Все же «народ» не может быть непосредственным виновником политических неудач по той простой причине, что он никогда не является инициатором и творцом политической жизни. «Народ есть всегда, даже в самом демократическом государстве, исполнитель, орудие в руках… направляющего и вдохновляющего меньшинства». Идеологи революций и реформ, «прежде чем обвинять народ в своей неудаче, должны вспомнить всю свою деятельность, направленную на разрушение государственной и гражданской дисциплины», «на затаптывание патриотической идеи», на «разнуздание под именем рабочего и аграрного движения» или рынка «корыстолюбивых инстинктов и классовой ненависти»[482].

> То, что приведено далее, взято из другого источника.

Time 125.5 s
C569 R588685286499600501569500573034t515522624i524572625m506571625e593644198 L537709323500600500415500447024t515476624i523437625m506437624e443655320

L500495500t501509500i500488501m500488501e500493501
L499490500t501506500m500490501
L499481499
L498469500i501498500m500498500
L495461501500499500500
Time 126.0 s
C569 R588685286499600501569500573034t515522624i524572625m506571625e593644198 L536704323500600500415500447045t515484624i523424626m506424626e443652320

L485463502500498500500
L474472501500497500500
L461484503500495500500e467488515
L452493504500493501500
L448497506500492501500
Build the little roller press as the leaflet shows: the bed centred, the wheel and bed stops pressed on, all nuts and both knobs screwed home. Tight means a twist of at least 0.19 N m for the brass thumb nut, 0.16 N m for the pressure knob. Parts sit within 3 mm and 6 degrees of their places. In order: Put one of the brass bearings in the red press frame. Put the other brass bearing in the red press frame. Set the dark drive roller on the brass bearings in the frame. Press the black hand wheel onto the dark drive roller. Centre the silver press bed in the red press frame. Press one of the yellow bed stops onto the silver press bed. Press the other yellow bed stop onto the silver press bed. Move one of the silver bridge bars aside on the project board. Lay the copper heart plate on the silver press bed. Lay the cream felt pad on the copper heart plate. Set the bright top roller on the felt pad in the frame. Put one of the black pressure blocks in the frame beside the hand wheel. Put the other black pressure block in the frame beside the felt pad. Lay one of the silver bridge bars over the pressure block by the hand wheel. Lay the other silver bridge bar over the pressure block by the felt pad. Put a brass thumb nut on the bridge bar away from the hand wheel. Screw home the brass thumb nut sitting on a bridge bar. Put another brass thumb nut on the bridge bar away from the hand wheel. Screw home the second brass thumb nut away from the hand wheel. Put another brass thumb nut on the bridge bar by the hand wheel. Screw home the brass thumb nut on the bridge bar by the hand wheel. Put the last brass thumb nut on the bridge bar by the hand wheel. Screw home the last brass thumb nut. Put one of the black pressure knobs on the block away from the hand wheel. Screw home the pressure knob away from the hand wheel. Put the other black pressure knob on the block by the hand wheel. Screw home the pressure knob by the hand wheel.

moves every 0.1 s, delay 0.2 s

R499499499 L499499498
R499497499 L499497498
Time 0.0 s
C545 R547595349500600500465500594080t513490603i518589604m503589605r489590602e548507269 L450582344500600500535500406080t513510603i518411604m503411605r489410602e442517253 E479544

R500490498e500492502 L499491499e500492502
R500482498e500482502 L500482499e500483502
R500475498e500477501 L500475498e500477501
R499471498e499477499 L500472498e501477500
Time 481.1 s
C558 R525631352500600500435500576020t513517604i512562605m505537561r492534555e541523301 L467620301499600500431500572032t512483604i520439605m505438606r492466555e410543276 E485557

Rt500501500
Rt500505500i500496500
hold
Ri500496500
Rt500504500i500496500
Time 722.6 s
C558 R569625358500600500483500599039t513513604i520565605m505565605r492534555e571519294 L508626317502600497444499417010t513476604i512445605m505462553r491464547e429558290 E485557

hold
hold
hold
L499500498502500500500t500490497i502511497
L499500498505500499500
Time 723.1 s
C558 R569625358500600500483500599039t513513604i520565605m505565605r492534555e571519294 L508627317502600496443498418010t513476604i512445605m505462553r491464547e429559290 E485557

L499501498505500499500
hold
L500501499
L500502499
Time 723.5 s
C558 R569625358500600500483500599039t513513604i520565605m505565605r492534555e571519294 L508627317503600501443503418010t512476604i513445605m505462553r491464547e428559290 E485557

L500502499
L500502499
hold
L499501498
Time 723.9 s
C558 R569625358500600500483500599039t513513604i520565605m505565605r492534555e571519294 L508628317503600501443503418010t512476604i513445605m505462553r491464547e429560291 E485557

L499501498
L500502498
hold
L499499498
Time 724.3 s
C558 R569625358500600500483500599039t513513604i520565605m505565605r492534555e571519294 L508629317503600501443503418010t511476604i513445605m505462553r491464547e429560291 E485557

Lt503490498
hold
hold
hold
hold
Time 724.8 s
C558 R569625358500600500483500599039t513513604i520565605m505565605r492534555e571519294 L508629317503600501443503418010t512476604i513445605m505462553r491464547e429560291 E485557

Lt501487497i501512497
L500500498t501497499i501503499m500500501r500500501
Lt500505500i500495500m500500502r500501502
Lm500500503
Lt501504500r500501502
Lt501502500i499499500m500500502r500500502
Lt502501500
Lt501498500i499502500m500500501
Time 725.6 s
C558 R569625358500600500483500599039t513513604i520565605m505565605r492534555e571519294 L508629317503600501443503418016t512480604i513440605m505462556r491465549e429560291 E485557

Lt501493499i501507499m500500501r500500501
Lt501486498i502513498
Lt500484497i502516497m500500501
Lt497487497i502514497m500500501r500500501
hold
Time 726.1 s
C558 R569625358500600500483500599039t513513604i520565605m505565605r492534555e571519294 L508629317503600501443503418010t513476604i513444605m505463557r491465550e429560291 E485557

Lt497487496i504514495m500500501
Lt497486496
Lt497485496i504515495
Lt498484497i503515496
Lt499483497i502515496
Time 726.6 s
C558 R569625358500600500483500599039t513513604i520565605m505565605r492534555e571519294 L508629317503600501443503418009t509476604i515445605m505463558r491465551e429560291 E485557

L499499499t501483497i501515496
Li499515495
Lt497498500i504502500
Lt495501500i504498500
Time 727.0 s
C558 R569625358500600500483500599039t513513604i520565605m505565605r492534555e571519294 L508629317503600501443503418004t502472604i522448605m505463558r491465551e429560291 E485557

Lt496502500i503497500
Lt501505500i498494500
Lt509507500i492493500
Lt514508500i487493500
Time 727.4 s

Воинствующие либералы оказались также и движущей силой реализации интересов Запада в области реструктуризации мира. Идеологическим инструментом стал возврат к революционной антиэтатистской философии права и истории.

Идеологическим зерном доктрины, новой внешнеполитической идеологией стал примат демократии и прав человека над национальными интересами и суверенитетом государства, что напоминает примат пролетарского интернационализма и целей мировой революции в историческом материализме. Новая философия мировой политики ориентирована на либеральную глобализацию, сменившую коммунистическую. Из нее по-прежнему следует ослабление роли национальных государств и их суверенитета, рост влияния и морального авторитета наднациональных структур и международных механизмов. Как в хрущевские времена СССР, теперь США стали претендовать на выражение общемирового идеала передовой страны будущей единственной мировой цивилизации. СССР был объявлен тоталитарным монстром и угрозой мировой демократии и прав человека.